SDIF documents are self-contained. The format defines no mechanism for referencing external files, URLs, or entities.

  • SDIF does not support include directives, URL references, or any form of external entity expansion.
  • There is no XML-style entity or DOCTYPE mechanism that could be used to trigger network requests or filesystem reads from within a document.
  • Parsers MUST NOT attempt to resolve any value as a URL or file path as part of parsing, even if a value resembles a URI.

Denial-of-Service Mitigations

Parsers processing untrusted input MUST enforce resource limits to prevent denial-of-service through large or maliciously constructed documents.

Recommended limits (implementations MAY choose stricter values):

ResourceRecommended limit
Maximum document size (bytes)Implementation-defined; SHOULD be bounded
Maximum number of rows per tableImplementation-defined; SHOULD be bounded
Maximum string length (characters)Implementation-defined; SHOULD be bounded
Maximum number of table blocksImplementation-defined; SHOULD be bounded
Maximum triple count in rel: blocksImplementation-defined; SHOULD be bounded
  • Parsers MUST reject documents that exceed their configured limits and MUST report a diagnostic identifying which limit was exceeded.
  • Implementations SHOULD document their default limits so that consumers can make informed trust decisions.

UTF-8 Validation

SDIF documents MUST be encoded in valid UTF-8.
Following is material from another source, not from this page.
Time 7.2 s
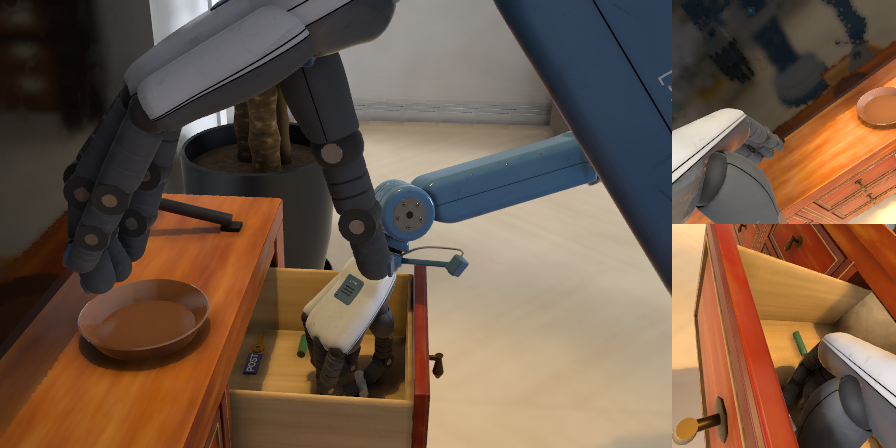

  • Parsers MUST reject documents that contain invalid UTF-8 byte sequences before any structural parsing begins.
  • Accepting invalid byte sequences can lead to security vulnerabilities when values are passed to downstream systems that interpret byte sequences differently.

See Lexical Structure — Encoding for the full encoding requirement.

Version Validation

The @sdif directive version number MUST be validated before processing begins.

  • Parsers MUST reject documents whose version token is not a recognized version string. In SDIF 1.0, the only recognized version token is 1.0.
  • Processing a document under an incorrect version assumption can cause misinterpretation of structural tokens and silent data corruption.
  • A document that begins with an unrecognized directive (neither @sdif nor @sdif.ai) MUST be rejected immediately.

Tamper Detection via Canonical Hash

SDIF supports tamper detection through canonical hashing.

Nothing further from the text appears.